Latest Revision: 2018-06-28

Note

Currently, this is a living document. It serves as a central repository of information addressing operational concerns related to usage of Pegasus WMS for the LSST Batch Production Services. Its content may be changed and/or expanded over time.

1   Overview

Pegasus is a workflow manager system (WMS) being developed and mainatined at USC Information Sciences Institute. It was one of the “winners” of the survey made in August, 2016 regarding existing workflow management systems and their possible use in the LSST Batch Processing Service (see DMTN-025). Though the survey took many of their aspects into the consideration, many more advanced operational concerns fell outside of its scope and were not addressed. This document attempts to fill this gap.

2   Optimizing workflows

2.1   Job clustering

There is an inevitable overhead when running jobs with help of Pegasus, usually 60 seconds (ref). For short jobs running for few seconds it can be significantly longer than job’s execution time. Hence, Pegasus allows to cluster such computational jobs into a single Pegasus job.

Pegasus supports three clustering methods:

  • level based horizontal clustering,
  • level based runtime,
  • label based.

Regardless of clustering method, jobs belonging to a cluster are executed in a single HTCondor job.

If the jobs in a cluster are not independent, they will be executed in their topological order.

Jobs in a cluster can be executed either sequentially or in parallel on a single node. Large, parallel multi-node jobs can also be handled by MPI based task management tool pegasus-mpi-cluster.

By default, Pegasus tries to get as much work done as possible. It means that it does not stop execution even if one of the clustered fails. This behaviour can be changed by setting property

pegasus.clusterer.job.aggregator.seqexec.firstjobfail=false

It will makes Pegasus stop on the first failing job.

Out of the box, Pegasus does not monitor individual jobs within a job cluster. Though its documentation claims it is possible to activate it by setting property

pegasus.clusterer.job.aggregator.seqexec.log=true

it turned out this functionality is subject to certain restrictions (see this thread on Pegasus mailing list.

Note

More descriptions of other properties controlling job clustering can be found here.

2.1.1   Horizontal clustering

From Pegasus manual:

In case of horizontal clustering, each job in the workflow is associated with a level. The levels of the workflow are determined by doing a modified Breadth First Traversal of the workflow starting from the root nodes.
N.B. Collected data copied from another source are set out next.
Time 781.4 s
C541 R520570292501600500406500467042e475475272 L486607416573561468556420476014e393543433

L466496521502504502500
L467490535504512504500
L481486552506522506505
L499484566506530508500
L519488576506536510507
The level associated with a node, is the furthest distance of it from the root node instead of it being the shortest distance as in normal BFS.

The granularity of the horizontal clustering may be controlled by two Pegasus profiles:

clusters.size
Denotes how many jobs need to be merged into a single clustered job.
clusters.num
Denotes how many clustered jobs does the user want to see per level per site.

In the case, where both the properties are set, the clusters.num value supersedes the clusters.size value.

2.1.2   Runtime clustering

In case of runtime clustering, jobs in the workflow are associated with a level. The levels of the workflow are determined in the same manner as in horizontal clustering. However jobs are grouped together such that all clusters have similar runtime.

Runtime clustering supports two modes of operation:

  1. Clusters jobs together such that the clustered job’s runtime does not exceed a user specified values set with clusters.maxruntime profile.
  2. Clusters all jobs into a fixed number of clusters, specified by the profile clusters.num, such that the runtimes of the clustered jobs are similar.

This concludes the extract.